Getting Started 🏁

Wow! Finally, the time has come! You must have the next revolutionary idea? The next Facebook or Google? If you're like us and thousands of other entrepreneurs worldwide, you probably need to understand the numbers side of your idea. That's where we come in! We specifically created Finply to help you better understand your business and to help save your most precious resource, time. This step-by-step getting started guide will walk you through what you need to know to create your first financial model. Let's dive in!

First-things-first! Let's provide a bit of context. As an entrepreneur in the early days, you're probably most concerned with three things on the numbers side, revenue, expenses, and cash flow. Revenue or sales is what your customers pay you for your good or service. Expenses or costs are what you have to pay for, like packaging, a website, and/or people. And finally, cash flow, or profit, is nothing more than the difference between your revenue and expenses. Your business must have positive cash flow to succeed long-term. While unlikely to be profitable in your company's early days, having a plan to work towards profitability is always a company's massive objective.

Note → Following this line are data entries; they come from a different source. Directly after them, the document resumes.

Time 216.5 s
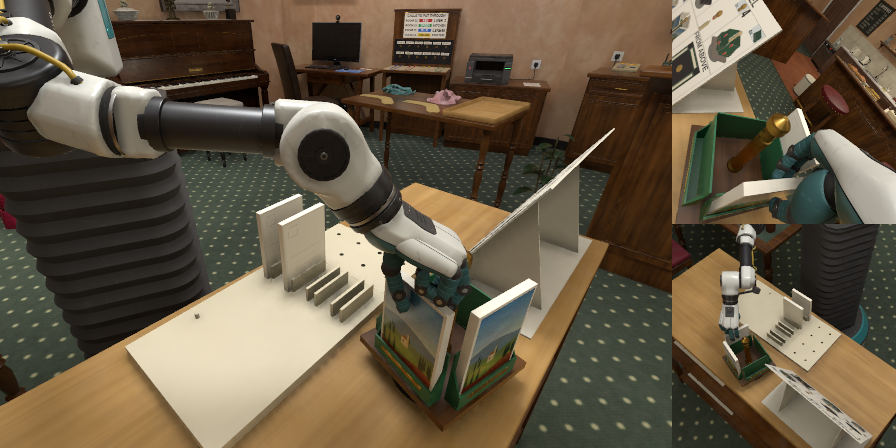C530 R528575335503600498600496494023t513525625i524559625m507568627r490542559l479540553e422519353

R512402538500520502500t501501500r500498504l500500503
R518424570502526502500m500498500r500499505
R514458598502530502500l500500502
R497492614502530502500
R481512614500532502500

Finply let you forecast your business's revenue, expenses, and cash flow based on various key drivers or underlying assumptions based on your unique situation. Every entrepreneur and company will have different drivers, and we make it, so you don't have to worry about formulas or computations. Finply does all this leg work on the back end! Let's learn how to model revenue first.

When forecasting revenue, you'll have to find values for six key assumptions. These assumptions are listed below, with a corresponding description next to them.

Segment 📍 A segment is a small breakdown of your business. It can be a single product, a geographical region or city, a subscription tier, or any other way you can think about simplifying your sales process. Most startups may only have a single segment when starting out, and that number will most likely grow as the company grows.

Opportunity 🌎 Opportunity is a more straightforward way to say total addressable market (TAM) and is the total number of people you think need your product or service. You should back this number up with external market research.

Market Share 🎯 Market share is a percentage value and simulants how much your company will penetrate the opportunity. For example, if your chance is 1,000 potential customers and your market share is 10%, then that means your initial customer base will be 100 customers (1,000 x 10% = 100). This number is substantial because we'll use it later when we start talking about growth rates!

Price 💲 Smell that? The money! This is where you determine the price you will charge your customers for each unit segment. For example, if you're selling cups of coffee, you may have a price of $3/cup. Later on, we'll be able to adjust pricing quickly to see different scenarios!

Start Month 🗓️ Start month is nothing more than the month that this new revenue stream will begin. Having a start month input allows you to plan a series of product launches and understand how each new product affect current sales.

Compound Monthly Growth Rate (or CMGR) 📈 CMGR is your expected monthly growth rate expressed in percentage terms. We'll use this number to increase (or decrease) your sales monthly. Hopefully, your idea leads to an increase and not decline!